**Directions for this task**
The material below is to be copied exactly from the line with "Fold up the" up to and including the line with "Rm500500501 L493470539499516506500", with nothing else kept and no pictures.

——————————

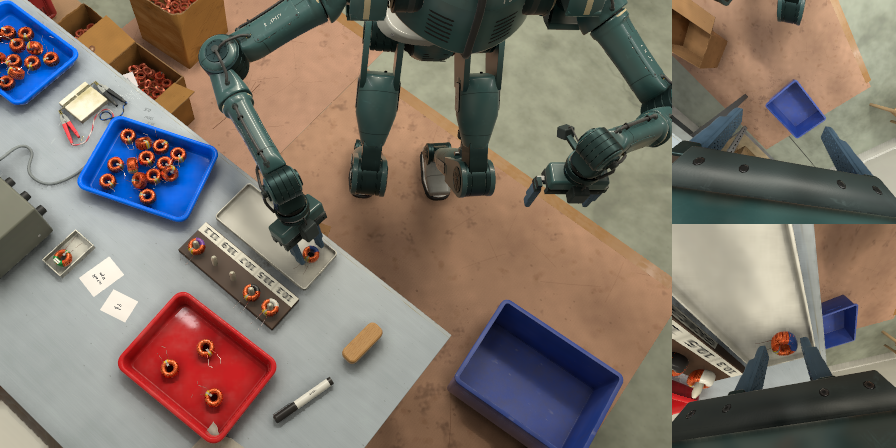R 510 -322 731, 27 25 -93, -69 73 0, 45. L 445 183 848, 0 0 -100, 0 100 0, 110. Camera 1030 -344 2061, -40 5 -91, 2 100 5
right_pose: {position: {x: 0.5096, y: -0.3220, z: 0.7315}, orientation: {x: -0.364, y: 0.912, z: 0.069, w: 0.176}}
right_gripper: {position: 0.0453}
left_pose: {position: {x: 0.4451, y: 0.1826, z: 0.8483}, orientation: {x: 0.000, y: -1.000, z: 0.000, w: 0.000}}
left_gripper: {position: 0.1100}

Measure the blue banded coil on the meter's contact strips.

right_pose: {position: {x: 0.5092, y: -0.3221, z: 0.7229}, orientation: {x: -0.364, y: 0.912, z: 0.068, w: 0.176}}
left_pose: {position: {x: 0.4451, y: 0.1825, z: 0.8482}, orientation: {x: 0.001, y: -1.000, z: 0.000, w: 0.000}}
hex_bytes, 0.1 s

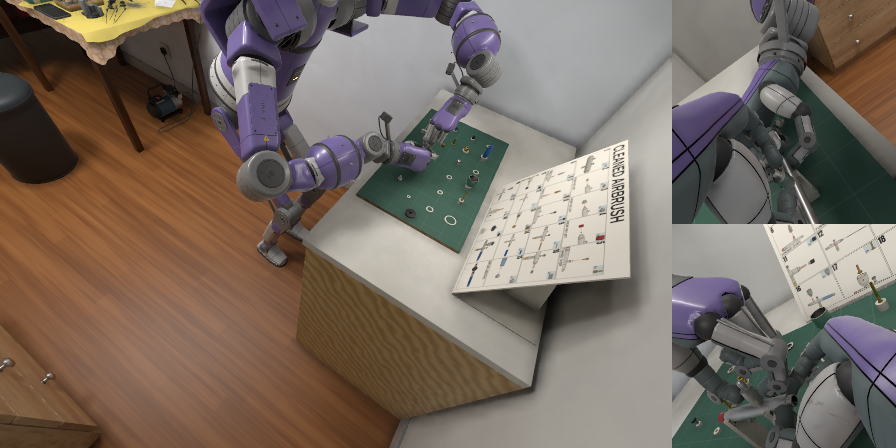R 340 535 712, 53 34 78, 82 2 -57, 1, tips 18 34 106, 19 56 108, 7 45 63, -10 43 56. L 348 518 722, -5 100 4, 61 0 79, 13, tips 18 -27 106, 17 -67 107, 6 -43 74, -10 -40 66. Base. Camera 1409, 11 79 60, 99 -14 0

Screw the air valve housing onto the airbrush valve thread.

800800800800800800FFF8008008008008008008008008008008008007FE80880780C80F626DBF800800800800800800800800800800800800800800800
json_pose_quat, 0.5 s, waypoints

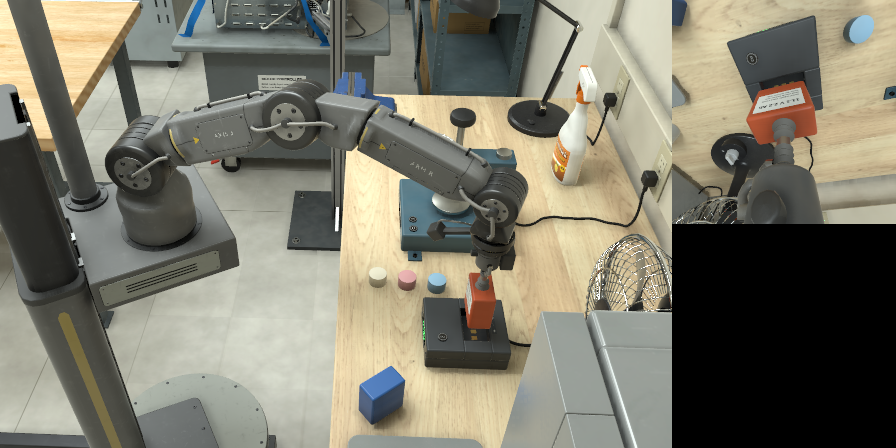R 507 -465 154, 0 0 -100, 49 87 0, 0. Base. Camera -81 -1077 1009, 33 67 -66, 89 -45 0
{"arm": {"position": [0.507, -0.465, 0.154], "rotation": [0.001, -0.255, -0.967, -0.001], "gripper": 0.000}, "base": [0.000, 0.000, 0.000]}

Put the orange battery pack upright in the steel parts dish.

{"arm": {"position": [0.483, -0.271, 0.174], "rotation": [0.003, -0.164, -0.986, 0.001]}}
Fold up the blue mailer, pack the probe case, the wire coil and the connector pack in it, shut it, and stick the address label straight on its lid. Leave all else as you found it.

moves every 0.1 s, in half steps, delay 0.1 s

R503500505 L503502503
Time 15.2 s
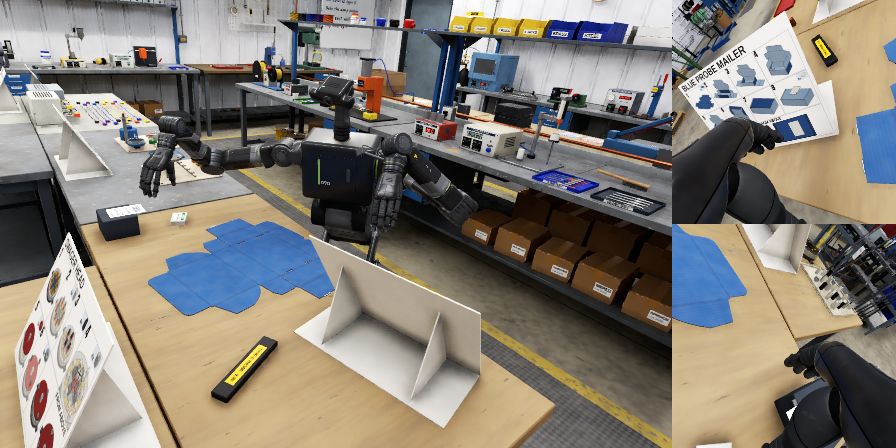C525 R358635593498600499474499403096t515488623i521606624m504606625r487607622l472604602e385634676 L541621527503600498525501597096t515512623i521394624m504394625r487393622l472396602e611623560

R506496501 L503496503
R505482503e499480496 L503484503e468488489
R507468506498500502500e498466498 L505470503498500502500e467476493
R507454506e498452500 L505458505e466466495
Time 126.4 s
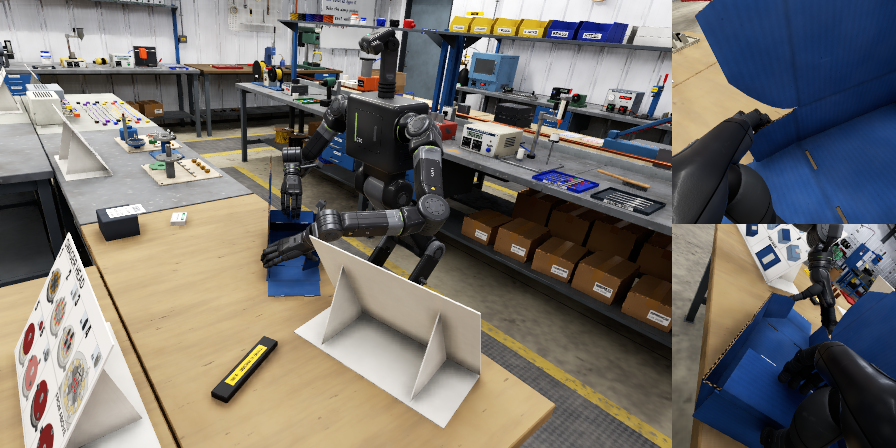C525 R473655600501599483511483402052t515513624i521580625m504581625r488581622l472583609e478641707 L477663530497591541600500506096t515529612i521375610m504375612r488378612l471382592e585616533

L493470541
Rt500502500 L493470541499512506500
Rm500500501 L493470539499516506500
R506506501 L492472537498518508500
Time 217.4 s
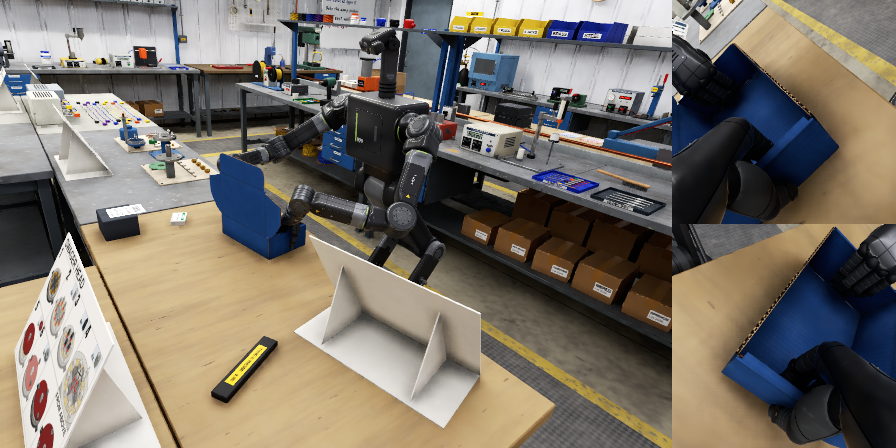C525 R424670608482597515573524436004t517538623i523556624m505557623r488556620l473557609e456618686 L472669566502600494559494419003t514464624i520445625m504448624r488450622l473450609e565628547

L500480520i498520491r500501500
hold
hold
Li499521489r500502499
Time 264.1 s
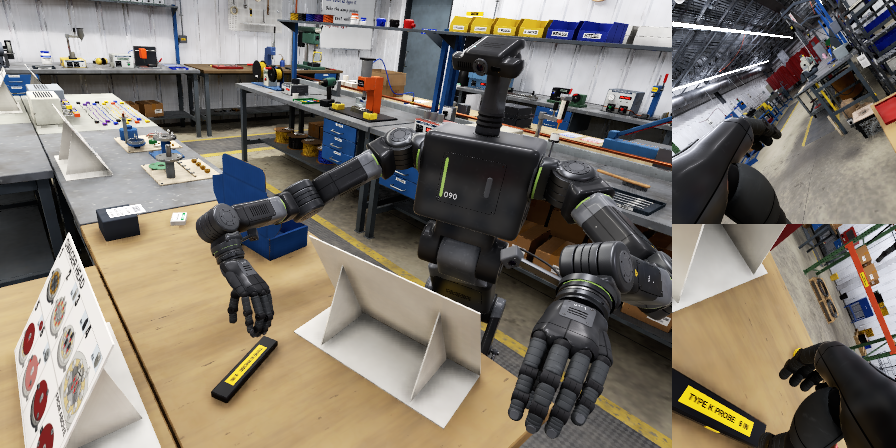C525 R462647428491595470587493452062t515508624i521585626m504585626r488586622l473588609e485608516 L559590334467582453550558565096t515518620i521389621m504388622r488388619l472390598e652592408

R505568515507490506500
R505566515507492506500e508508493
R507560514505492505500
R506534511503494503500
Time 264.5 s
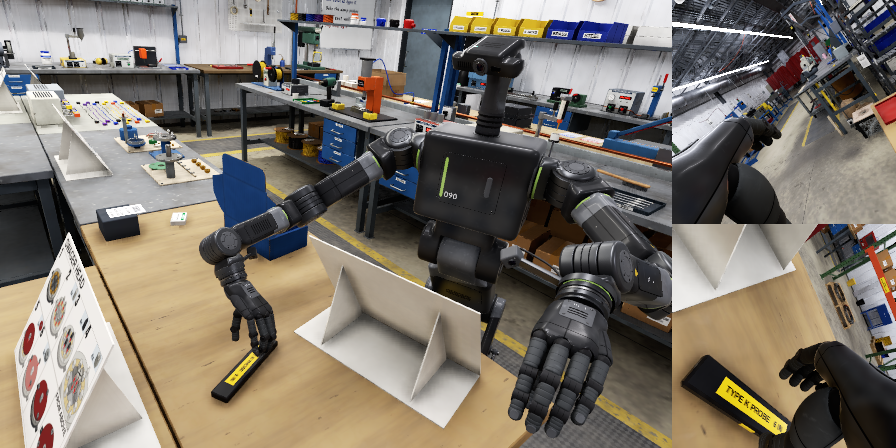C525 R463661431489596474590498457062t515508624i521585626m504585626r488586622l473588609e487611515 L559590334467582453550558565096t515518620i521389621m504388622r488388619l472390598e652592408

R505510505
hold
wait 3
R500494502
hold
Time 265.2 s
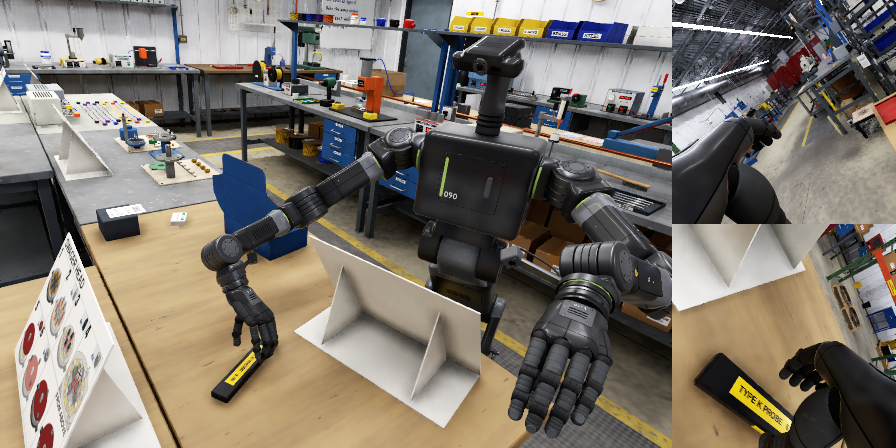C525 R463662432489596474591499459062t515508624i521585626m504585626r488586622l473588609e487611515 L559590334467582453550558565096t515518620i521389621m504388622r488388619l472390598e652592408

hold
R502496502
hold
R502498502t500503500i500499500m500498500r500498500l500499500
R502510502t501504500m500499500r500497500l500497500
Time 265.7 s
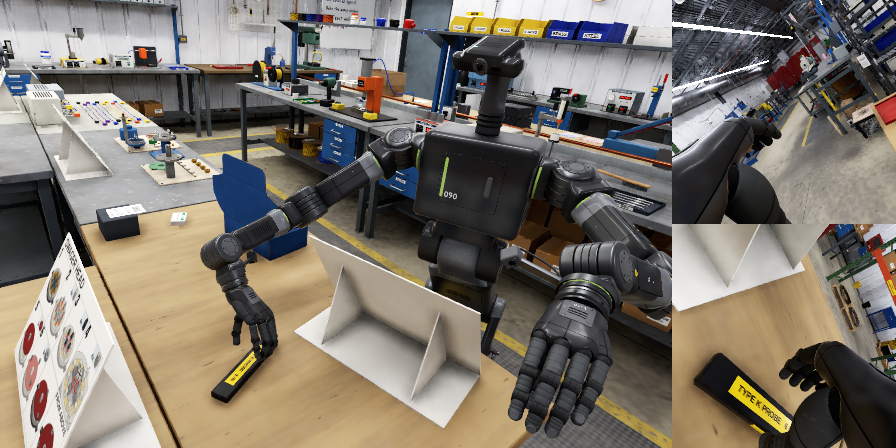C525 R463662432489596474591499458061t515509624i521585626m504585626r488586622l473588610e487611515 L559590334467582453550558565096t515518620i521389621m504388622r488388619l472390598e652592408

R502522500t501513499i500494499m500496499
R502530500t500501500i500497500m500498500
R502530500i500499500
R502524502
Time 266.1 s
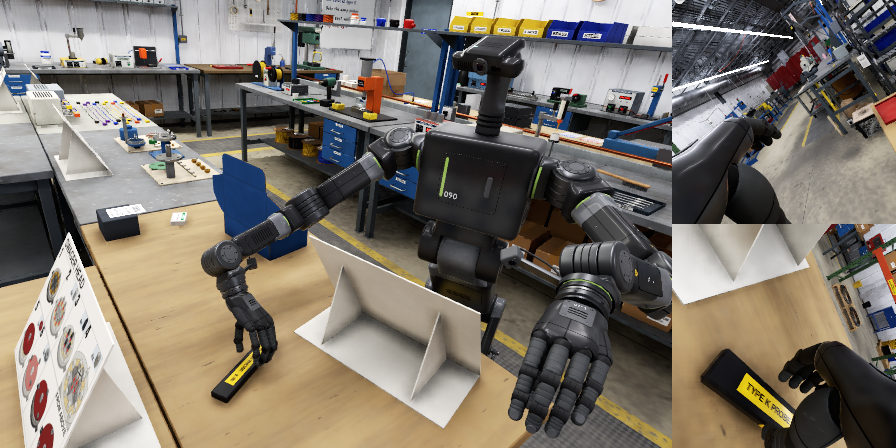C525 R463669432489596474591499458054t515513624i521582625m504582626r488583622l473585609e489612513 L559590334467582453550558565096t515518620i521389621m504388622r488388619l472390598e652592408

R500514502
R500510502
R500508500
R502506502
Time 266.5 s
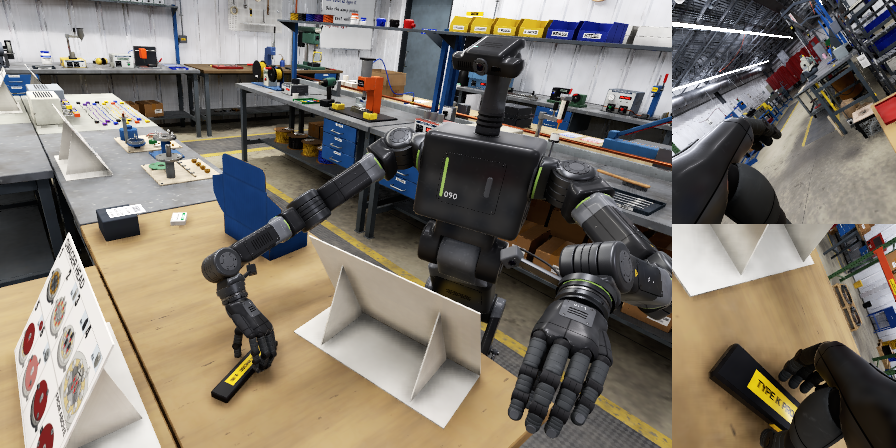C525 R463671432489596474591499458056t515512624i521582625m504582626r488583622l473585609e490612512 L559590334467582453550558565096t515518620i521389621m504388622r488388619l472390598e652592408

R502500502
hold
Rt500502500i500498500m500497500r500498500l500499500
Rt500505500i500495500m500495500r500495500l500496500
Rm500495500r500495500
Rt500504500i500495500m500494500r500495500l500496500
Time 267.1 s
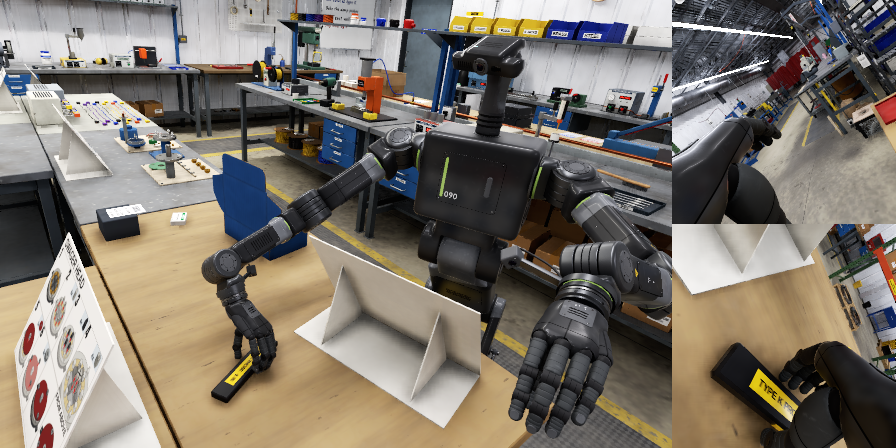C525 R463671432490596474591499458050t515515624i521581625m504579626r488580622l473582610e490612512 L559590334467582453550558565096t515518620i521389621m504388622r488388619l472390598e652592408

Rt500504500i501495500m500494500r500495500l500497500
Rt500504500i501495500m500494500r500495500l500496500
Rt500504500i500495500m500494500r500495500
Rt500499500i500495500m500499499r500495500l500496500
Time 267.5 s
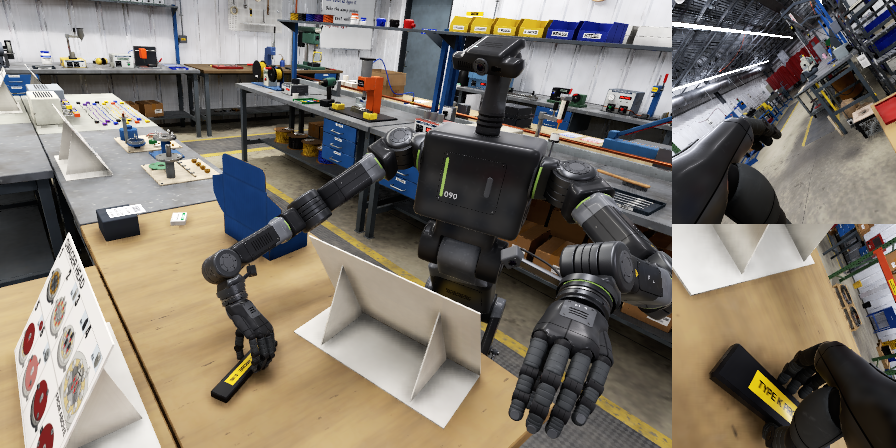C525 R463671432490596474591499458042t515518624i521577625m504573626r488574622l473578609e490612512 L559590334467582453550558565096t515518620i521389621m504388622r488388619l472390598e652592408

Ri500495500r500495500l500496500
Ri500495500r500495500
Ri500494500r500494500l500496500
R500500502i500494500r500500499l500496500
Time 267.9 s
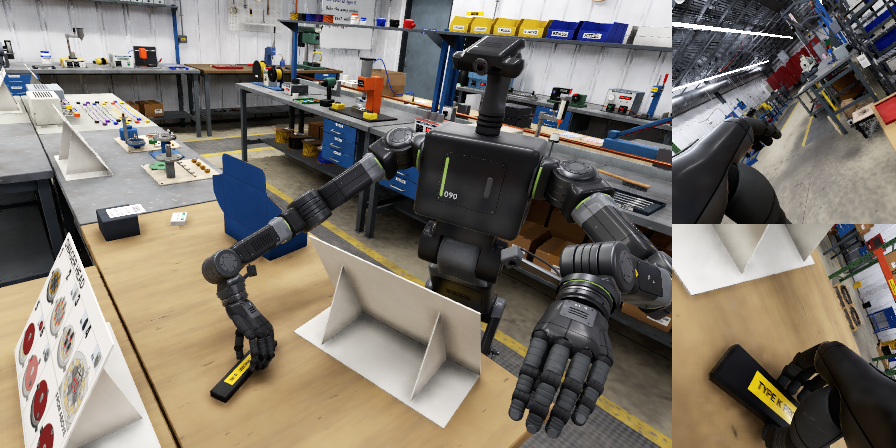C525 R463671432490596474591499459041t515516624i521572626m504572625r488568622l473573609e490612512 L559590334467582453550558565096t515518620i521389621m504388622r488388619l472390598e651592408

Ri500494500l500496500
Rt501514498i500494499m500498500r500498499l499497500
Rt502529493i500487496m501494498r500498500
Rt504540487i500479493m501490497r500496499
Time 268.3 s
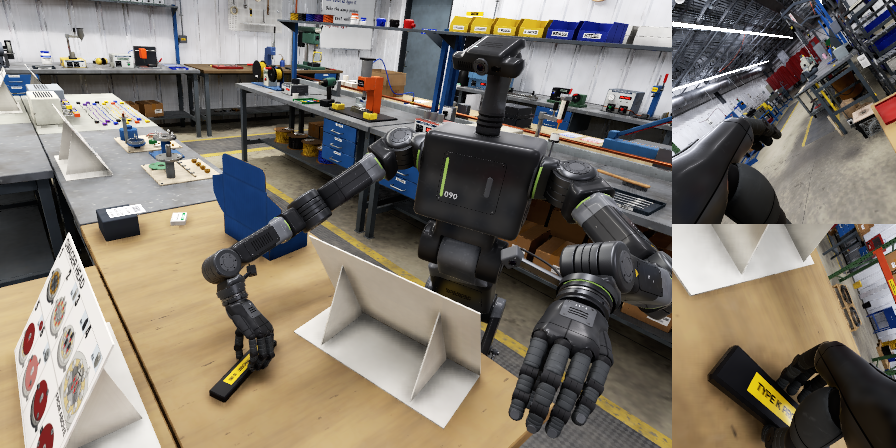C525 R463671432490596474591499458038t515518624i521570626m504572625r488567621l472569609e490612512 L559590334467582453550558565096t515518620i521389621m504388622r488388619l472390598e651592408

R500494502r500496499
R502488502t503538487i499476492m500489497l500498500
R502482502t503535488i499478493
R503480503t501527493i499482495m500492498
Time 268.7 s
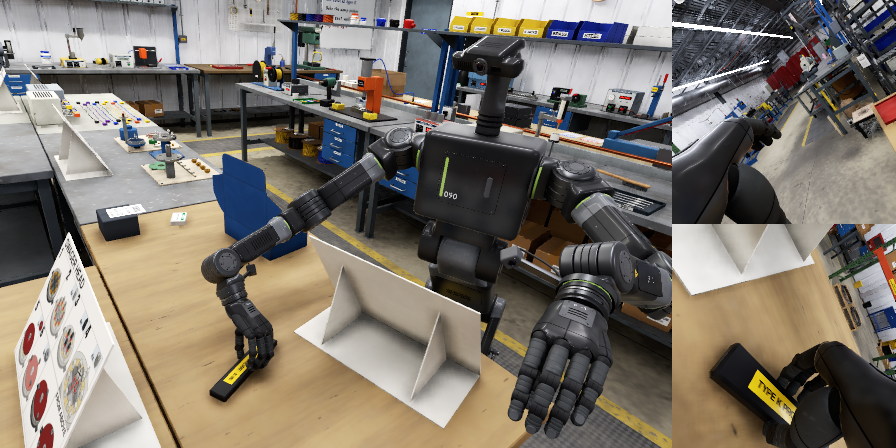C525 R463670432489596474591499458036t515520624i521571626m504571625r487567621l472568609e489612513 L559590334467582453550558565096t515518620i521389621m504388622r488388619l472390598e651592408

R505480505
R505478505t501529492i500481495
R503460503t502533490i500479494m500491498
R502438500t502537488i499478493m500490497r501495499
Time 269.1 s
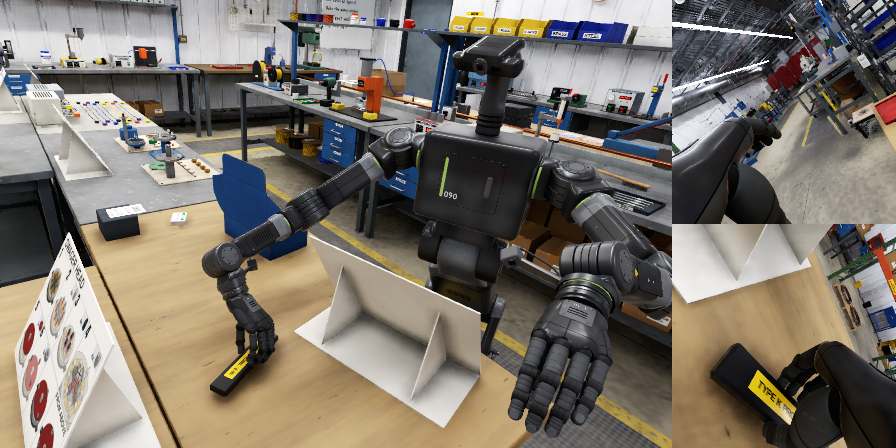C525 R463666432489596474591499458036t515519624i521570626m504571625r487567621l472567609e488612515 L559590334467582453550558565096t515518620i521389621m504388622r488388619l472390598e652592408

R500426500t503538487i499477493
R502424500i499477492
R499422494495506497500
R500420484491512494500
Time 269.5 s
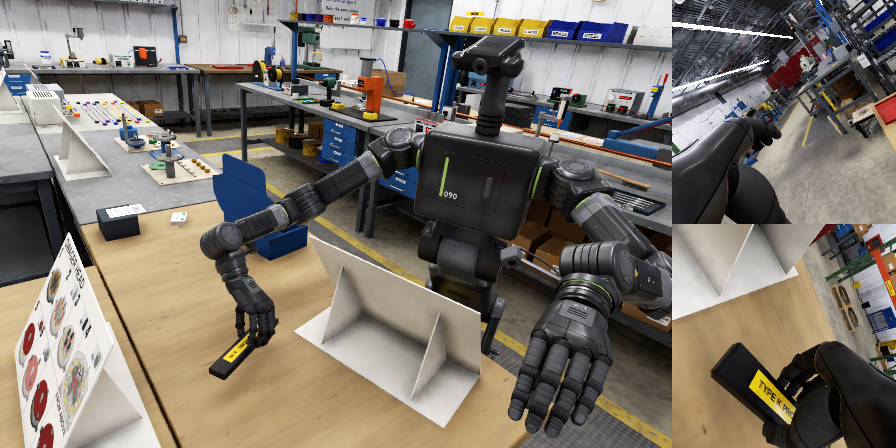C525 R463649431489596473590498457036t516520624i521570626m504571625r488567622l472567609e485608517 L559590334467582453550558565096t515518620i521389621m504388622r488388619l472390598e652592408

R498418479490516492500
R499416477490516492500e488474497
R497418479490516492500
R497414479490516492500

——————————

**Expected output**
Fold up the blue mailer, pack the probe case, the wire coil and the connector pack in it, shut it, and stick the address label straight on its lid. Leave all else as you found it.

moves every 0.1 s, in half steps, delay 0.1 s

R503500505 L503502503
Time 15.2 s
C525 R358635593498600499474499403096t515488623i521606624m504606625r487607622l472604602e385634676 L541621527503600498525501597096t515512623i521394624m504394625r487393622l472396602e611623560

R506496501 L503496503
R505482503e499480496 L503484503e468488489
R507468506498500502500e498466498 L505470503498500502500e467476493
R507454506e498452500 L505458505e466466495
Time 126.4 s
C525 R473655600501599483511483402052t515513624i521580625m504581625r488581622l472583609e478641707 L477663530497591541600500506096t515529612i521375610m504375612r488378612l471382592e585616533

L493470541
Rt500502500 L493470541499512506500
Rm500500501 L493470539499516506500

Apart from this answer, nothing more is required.